The two options for amending or revising the U.N. Charter are set forth in Chapter 8. Under the first option, the General Assembly can adopt an amendment by a two-thirds vote of its members. The amendment would enter into force when two-thirds of the members, including all five permanent members of the Security Council, have ratified it.[39]

Under the second option, two-thirds of the members of the General Assembly and any nine members of the Security Council can vote to convene a charter review conference.[40] The conference may recommend alterations in the Charter by a two-thirds vote. The alterations would enter into force when two-thirds of all members, including all the permanent members of the Security Council, have ratified them.

The United States should view an effort to revise the U.N. Charter as a long-term enterprise and should prepare to opt for the latter option if the revision process is being initiated. With this approach, the United States would sig­nal to other members of the General Assembly its willingness to support a resolution calling for the convening of a review conference. This approach would allow initiation of the Charter revision process, which otherwise could be blocked at the outset by a recalcitrant permanent member of the Security Council.

However, entering into a Charter amendment process is far more likely to yield an unsatisfactory result. Indeed, a two-thirds majority of the member states is far more likely to expand U.N. authority in ways that would replicate or exacerbate the organization’s current flaws than to restrict the U.N.’s role and make it more focused on and accountable to member states.

Moreover, if an effort to revise the Charter, whether initiated to expand the membership of the Security Council or for some other reason, were moving in the wrong direction, the United States would have little choice but to aban­don the U.N. altogether. Once such misdirected amendments were submitted for ratification, many member states would eagerly press forward to ratify them, either because they would support increasing the U.N.’s authority and power or because they would face little consequence from such an expansion of power. Pressure on the permanent members of the Security Council to ratify such amendments would mount and ultimately prevail. At that point, the reform process would clearly have arrived at a dead end, and U.S. interests would be far better served by ending U.S. participation in the U.N. than by continuing to participate, with the notable exception of maintaining its presence on the Security Council to veto objectionable resolutions.

While reaching such a dead end in the U.N. reform process is not inevitable, the United States cannot just hope for the best.
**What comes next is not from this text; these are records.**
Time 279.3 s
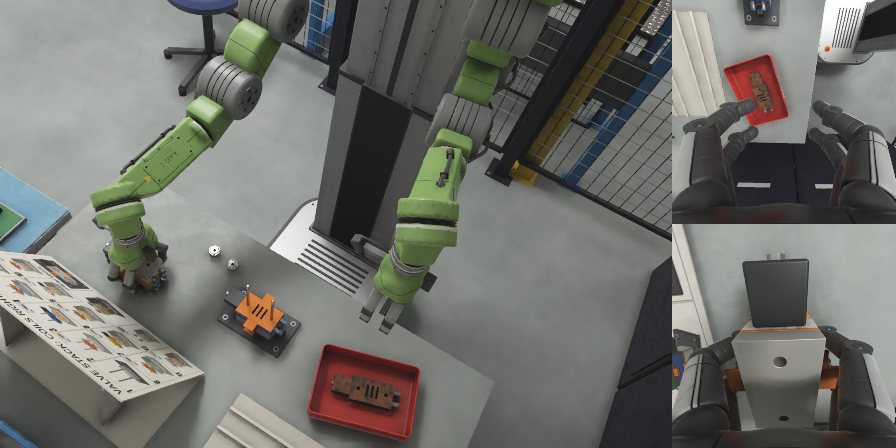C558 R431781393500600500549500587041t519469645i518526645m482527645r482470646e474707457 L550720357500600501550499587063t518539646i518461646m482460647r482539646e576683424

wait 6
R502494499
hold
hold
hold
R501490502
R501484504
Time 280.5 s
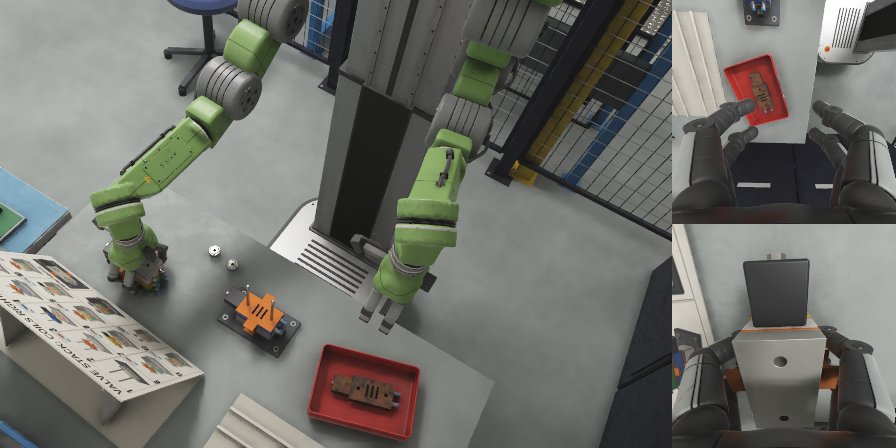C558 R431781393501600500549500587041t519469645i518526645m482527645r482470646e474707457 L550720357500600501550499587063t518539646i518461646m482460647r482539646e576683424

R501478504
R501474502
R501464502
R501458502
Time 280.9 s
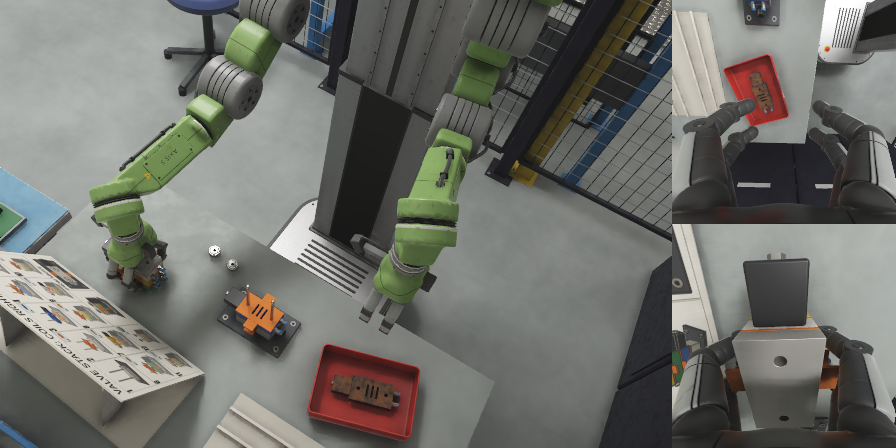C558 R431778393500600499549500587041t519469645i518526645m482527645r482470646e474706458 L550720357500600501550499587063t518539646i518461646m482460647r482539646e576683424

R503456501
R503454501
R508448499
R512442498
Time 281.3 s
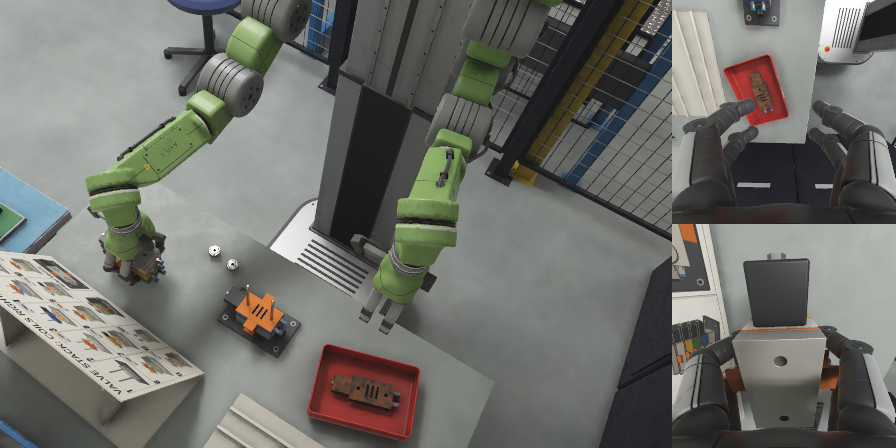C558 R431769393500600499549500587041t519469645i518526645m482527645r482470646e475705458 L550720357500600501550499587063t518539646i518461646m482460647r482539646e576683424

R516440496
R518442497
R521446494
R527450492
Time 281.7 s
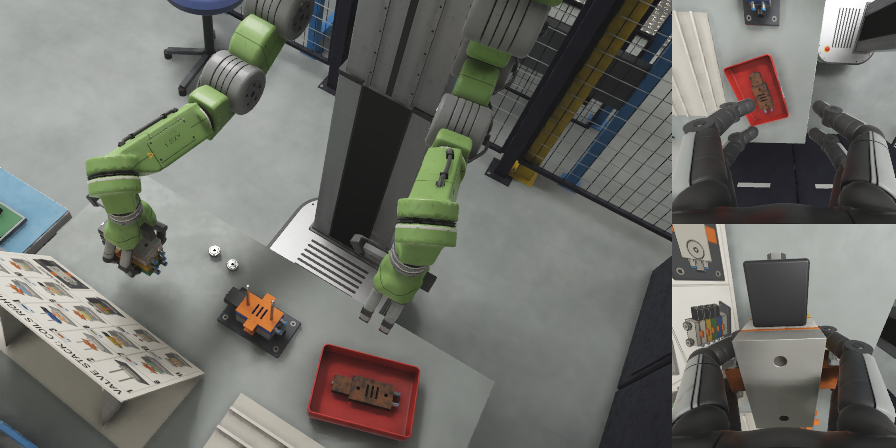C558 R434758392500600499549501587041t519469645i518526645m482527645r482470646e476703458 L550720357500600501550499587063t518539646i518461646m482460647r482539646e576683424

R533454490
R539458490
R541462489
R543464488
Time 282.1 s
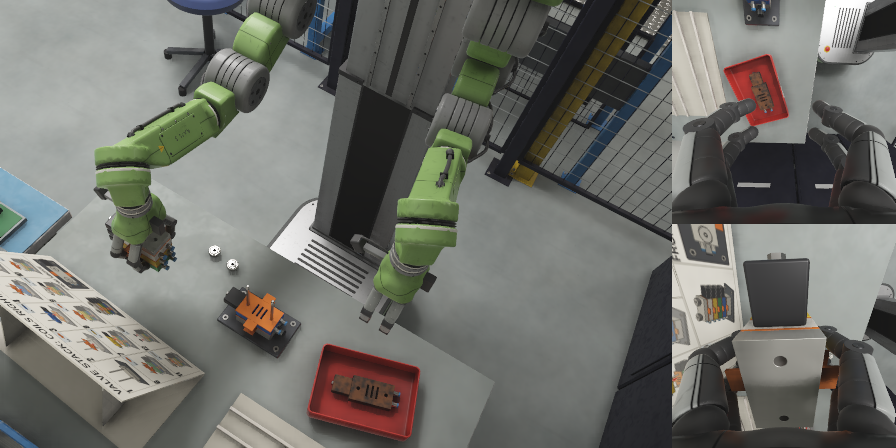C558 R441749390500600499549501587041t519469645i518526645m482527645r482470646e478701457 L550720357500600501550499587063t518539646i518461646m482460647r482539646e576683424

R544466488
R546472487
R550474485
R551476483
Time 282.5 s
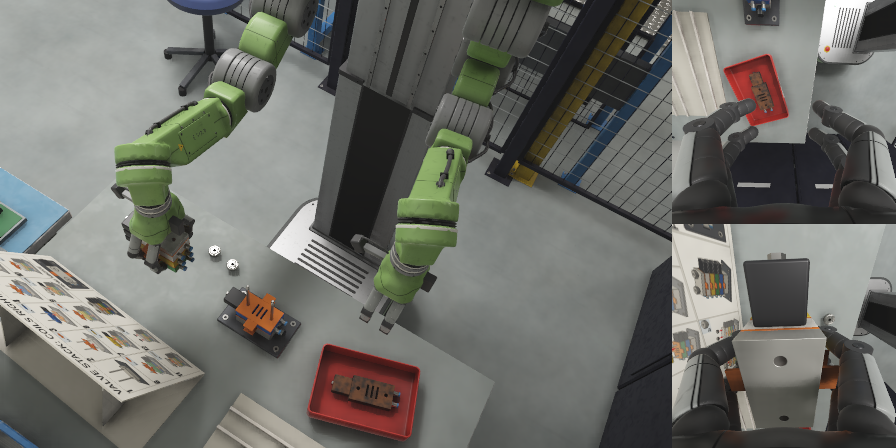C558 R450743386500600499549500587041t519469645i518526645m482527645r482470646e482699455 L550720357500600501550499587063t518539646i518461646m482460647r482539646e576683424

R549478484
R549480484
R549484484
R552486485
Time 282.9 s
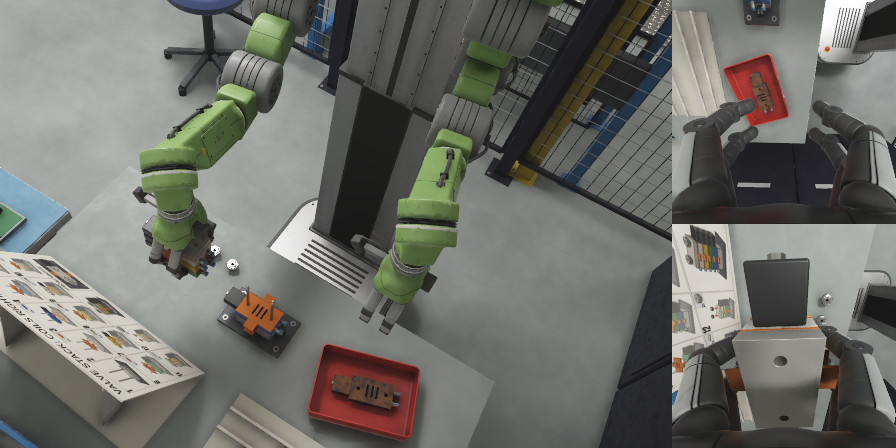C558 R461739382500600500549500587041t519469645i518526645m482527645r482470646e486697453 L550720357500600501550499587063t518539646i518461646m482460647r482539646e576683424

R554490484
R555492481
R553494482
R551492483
The United States will need to take steps in the interim to reserve its options. Simply leaving the U.N. would not be wise. While a number of national interests are not served by working through multilateral institutions, some indisputably are best served by working through that framework. The United States will need to move to an alternative institution. It can do this by taking concrete steps to build such an institution. Kim Holmes, vice presi­dent of The Heritage Foundation, has proposed creating a Global Freedom Coalition.[41] While it need not be created as an explicit alternative to the U.N., a Global Freedom Coalition could evolve into that if circumstances warrant.

The Way Forward

The United Nations system has assumed a large and influential role in international efforts on arms control and disarmament. While the U.N. and some of its affiliated bodies certainly have roles to play in this arena, the United States should undertake an effort to revise and reform the U.N.’s arms control and disarmament infrastructure to make it smaller and more focused and to eliminate the processes and traditions that have proven counterproductive.

Preserving and Protecting the Primacy of National Sovereignty

The slow, incremental expansion of U.N. authority, power, and influence in a host of international areas is infringing on the authority and sovereignty of nation-states. This is unjustified and inappropriate because the nation-state is the sole means through which the rights and privileges of individuals can be protected and preserved. While numerous governments abuse their power by failing to promote the best interests of their citizens or even by oppressing them, no viable or superior alternative exists to a representative government with ample checks to pre­vent abuse. Certainly, subordinating national governments to a largely unaccountable international bureaucracy is not a recipe for success. The United States should:

  • Press the Security Council to adopt a resolution that unequivocally affirms every state’s right to self-defense
  • Seek to make the offices of the U.N. Secretariat accountable to the member states through the system of voluntary contributions and by requiring all personnel participating in U.N. activities to remain the employees of their sponsoring states
  • Block NGOs from directly participating in U.N. activities by forcing them to work through the govern­ments of member states to further their positions

Promoting the Values of Liberty in the U.N. and Elsewhere

The presence of despotic nations on key U.N. bodies, including the U.N. Security Council, can dramatically undermine the bodies’ effectiveness. The United States should use its influence to impede those member states most opposed to liberty from election to the Security Council, or at the very least, seeking to bar member states currently under Security Council sanctions from sitting on the Security Council.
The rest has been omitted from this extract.